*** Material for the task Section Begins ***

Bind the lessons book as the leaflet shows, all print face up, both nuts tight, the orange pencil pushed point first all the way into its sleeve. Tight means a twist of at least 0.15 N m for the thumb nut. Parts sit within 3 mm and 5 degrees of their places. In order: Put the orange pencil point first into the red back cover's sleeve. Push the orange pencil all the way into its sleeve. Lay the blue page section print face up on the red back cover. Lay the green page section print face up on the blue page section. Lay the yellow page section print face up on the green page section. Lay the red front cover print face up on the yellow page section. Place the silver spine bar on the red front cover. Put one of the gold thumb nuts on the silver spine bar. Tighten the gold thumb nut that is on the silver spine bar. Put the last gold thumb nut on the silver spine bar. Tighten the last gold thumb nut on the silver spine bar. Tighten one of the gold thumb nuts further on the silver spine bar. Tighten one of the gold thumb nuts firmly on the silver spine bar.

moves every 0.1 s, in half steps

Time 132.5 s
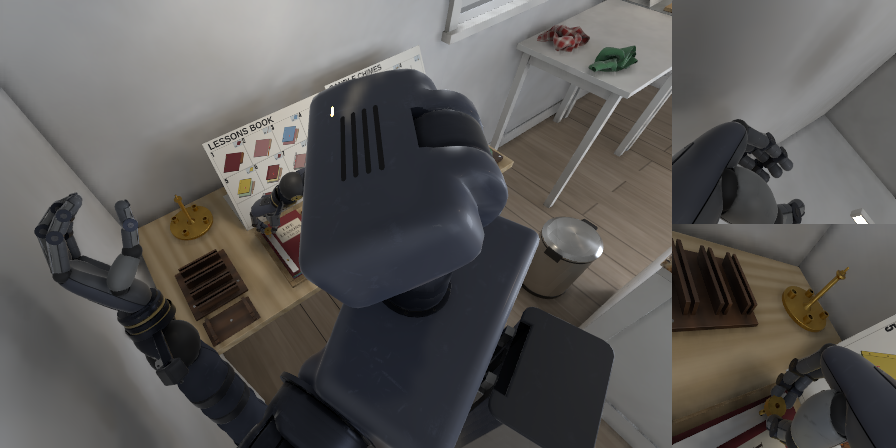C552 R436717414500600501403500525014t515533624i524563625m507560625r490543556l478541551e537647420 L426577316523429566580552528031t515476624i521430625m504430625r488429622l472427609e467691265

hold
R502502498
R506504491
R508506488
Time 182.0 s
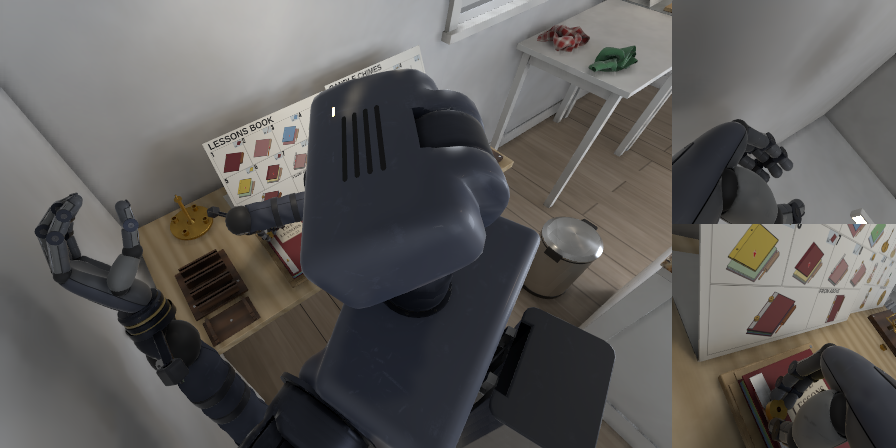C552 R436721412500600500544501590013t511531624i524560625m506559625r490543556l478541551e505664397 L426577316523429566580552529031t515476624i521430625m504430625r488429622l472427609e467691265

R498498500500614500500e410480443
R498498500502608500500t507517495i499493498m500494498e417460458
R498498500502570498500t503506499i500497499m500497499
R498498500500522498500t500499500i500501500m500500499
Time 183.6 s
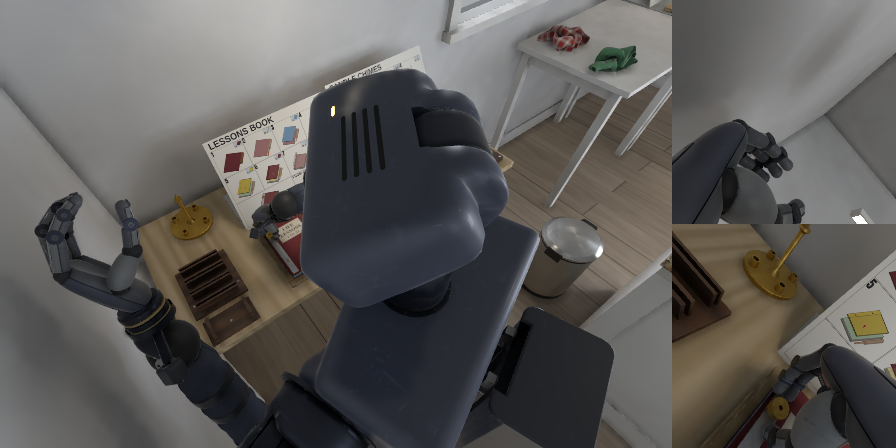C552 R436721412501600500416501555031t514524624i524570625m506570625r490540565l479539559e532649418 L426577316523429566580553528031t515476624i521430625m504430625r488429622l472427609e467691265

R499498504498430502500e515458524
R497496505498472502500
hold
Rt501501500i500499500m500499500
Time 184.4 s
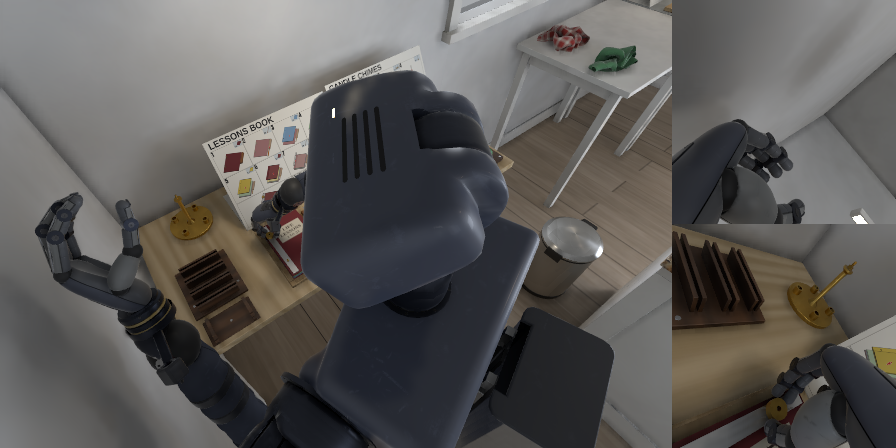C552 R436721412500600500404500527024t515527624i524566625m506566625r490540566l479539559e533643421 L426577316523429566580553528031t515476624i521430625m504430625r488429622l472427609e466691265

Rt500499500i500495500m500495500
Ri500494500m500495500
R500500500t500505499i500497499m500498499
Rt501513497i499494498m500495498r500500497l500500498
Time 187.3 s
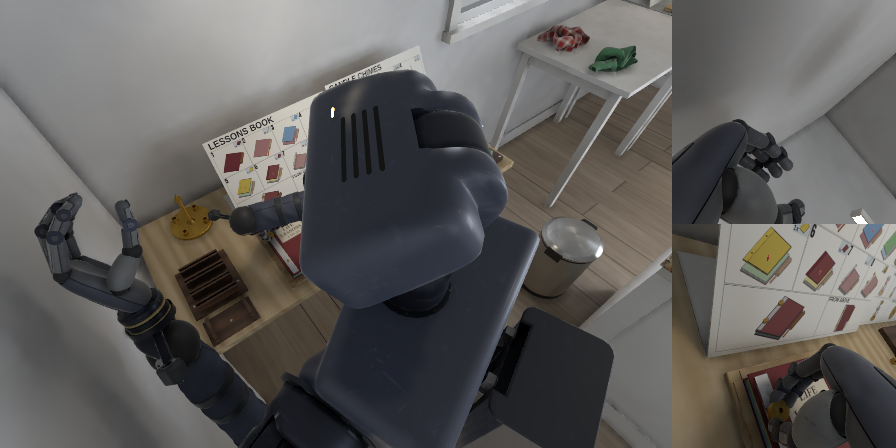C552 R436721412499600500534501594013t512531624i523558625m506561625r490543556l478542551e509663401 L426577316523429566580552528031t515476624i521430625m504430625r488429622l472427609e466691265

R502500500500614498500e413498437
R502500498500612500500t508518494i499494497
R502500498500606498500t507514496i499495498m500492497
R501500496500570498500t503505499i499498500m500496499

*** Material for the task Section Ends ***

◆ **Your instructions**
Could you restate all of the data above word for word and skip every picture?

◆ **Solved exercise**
Bind the lessons book as the leaflet shows, all print face up, both nuts tight, the orange pencil pushed point first all the way into its sleeve. Tight means a twist of at least 0.15 N m for the thumb nut. Parts sit within 3 mm and 5 degrees of their places. In order: Put the orange pencil point first into the red back cover's sleeve. Push the orange pencil all the way into its sleeve. Lay the blue page section print face up on the red back cover. Lay the green page section print face up on the blue page section. Lay the yellow page section print face up on the green page section. Lay the red front cover print face up on the yellow page section. Place the silver spine bar on the red front cover. Put one of the gold thumb nuts on the silver spine bar. Tighten the gold thumb nut that is on the silver spine bar. Put the last gold thumb nut on the silver spine bar. Tighten the last gold thumb nut on the silver spine bar. Tighten one of the gold thumb nuts further on the silver spine bar. Tighten one of the gold thumb nuts firmly on the silver spine bar.

moves every 0.1 s, in half steps

Time 132.5 s
C552 R436717414500600501403500525014t515533624i524563625m507560625r490543556l478541551e537647420 L426577316523429566580552528031t515476624i521430625m504430625r488429622l472427609e467691265

hold
R502502498
R506504491
R508506488
Time 182.0 s
C552 R436721412500600500544501590013t511531624i524560625m506559625r490543556l478541551e505664397 L426577316523429566580552529031t515476624i521430625m504430625r488429622l472427609e467691265

R498498500500614500500e410480443
R498498500502608500500t507517495i499493498m500494498e417460458
R498498500502570498500t503506499i500497499m500497499
R498498500500522498500t500499500i500501500m500500499
Time 183.6 s
C552 R436721412501600500416501555031t514524624i524570625m506570625r490540565l479539559e532649418 L426577316523429566580553528031t515476624i521430625m504430625r488429622l472427609e467691265

R499498504498430502500e515458524
R497496505498472502500
hold
Rt501501500i500499500m500499500
Time 184.4 s
C552 R436721412500600500404500527024t515527624i524566625m506566625r490540566l479539559e533643421 L426577316523429566580553528031t515476624i521430625m504430625r488429622l472427609e466691265

Rt500499500i500495500m500495500
Ri500494500m500495500
R500500500t500505499i500497499m500498499
Rt501513497i499494498m500495498r500500497l500500498
Time 187.3 s
C552 R436721412499600500534501594013t512531624i523558625m506561625r490543556l478542551e509663401 L426577316523429566580552528031t515476624i521430625m504430625r488429622l472427609e466691265

R502500500500614498500e413498437
R502500498500612500500t508518494i499494497
R502500498500606498500t507514496i499495498m500492497
R501500496500570498500t503505499i499498500m500496499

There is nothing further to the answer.